Mas, neste caso, os ataques de Trump reuniram o partido Democrata. A líder Pelosi disse que Trump reafirmava que seu plano de fazer a América grande outra vez (‘Make America Great Again’) sempre foi sobre fazer “a América branca outra vez”. Nesta terça, a Câmara aprovou uma moção de repúdio ao presidente por seus comentários.

O reagrupamento dos democratas fica de lição para o campo de centro-esquerda e esquerda no Brasil. Aqui, com muito mais que dois partidos (são 26 agremiações representadas no nosso Congresso), o jogo tem sido tocado entre o centro e a direita e o fundamentalismo de alguns à esquerda os deixa fora do tabuleiro. Mantém-se a ideologia mas perde-se a partida.

Exemplar e absurdo é o caso da deputada Tabata Amaral, do PDT, escrachada por ter votado a favor da reforma da previdência.

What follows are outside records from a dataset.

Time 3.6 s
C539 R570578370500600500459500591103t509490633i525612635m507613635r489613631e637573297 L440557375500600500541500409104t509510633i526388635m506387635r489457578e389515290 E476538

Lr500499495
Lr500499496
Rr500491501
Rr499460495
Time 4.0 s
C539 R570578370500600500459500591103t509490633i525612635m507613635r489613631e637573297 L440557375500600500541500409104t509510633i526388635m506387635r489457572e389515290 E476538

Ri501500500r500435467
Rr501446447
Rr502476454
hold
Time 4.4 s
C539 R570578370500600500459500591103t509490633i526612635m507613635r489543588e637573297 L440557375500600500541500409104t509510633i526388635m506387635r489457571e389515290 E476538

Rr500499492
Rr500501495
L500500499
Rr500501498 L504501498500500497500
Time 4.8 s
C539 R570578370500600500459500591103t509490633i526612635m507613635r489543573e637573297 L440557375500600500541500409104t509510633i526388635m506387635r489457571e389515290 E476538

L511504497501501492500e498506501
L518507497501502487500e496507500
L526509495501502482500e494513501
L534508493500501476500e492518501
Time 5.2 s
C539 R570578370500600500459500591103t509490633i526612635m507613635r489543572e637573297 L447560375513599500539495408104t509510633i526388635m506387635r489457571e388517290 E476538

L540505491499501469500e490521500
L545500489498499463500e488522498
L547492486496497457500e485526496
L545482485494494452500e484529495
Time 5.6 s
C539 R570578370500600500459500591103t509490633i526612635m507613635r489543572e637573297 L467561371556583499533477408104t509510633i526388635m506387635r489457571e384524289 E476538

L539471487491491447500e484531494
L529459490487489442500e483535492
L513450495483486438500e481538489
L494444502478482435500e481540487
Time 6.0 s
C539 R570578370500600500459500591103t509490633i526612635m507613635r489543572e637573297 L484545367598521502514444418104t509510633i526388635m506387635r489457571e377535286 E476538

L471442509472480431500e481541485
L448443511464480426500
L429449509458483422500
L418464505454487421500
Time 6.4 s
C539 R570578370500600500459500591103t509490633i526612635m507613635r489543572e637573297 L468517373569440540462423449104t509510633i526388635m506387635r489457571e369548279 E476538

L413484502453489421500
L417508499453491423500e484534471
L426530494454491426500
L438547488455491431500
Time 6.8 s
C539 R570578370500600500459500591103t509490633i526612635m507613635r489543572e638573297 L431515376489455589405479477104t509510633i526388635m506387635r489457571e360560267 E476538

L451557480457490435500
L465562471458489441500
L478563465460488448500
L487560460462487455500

Aqui, a história corre com os sinais trocados. Tabata seria a “moderada” – entendeu que a atual previdência “aumenta a desigualdade do Brasil em um quinto e é impasse para o desenvolvimento do País” – enquanto os mais ideológicos à esquerda muitas vezes negam completamente a necessidade de uma reforma. “Ser de esquerda não pode significar ser contra um projeto que, de fato, pode tornar o Brasil mais desenvolvido e mais inclusivo”, disse a deputada.

Ambas mulheres jovens, Tabata Amaral (25 anos) e Alexandria Ocasio-Cortez (29 anos) têm trajetórias muito diferentes. A americana era garçonete antes de se eleger em sua primeira campanha, e se politizou depois de trabalhar na campanha de Bernie Sanders em 2016. Já Amaral é formada em Harvard, ex-aluna de Steven Levitsky, autor de “Como as Democracias Morrem” – aliás, livro-bússola para navegar nos tempos atuais. Mas ambas representam um sopro de frescor na esquerda de seus países. Ocasio-Cortez, por fazer parte de um grupo que levou a cara das minorias para dentro do Congresso. No de Tabata, por tentar romper a polarização que tem ditado o tom da política nos últimos anos.

Em comum, Tábata Amaral e Ocasio-Cortez, as novas caras da oposição, apresentam um desafio dentro de seus campos. Estão certos os que querem manter a coesão ideológica, mas também é preciso entregar resultados práticos. Quem defende um país mais plural e igualitário deve começar fazendo o dever de casa.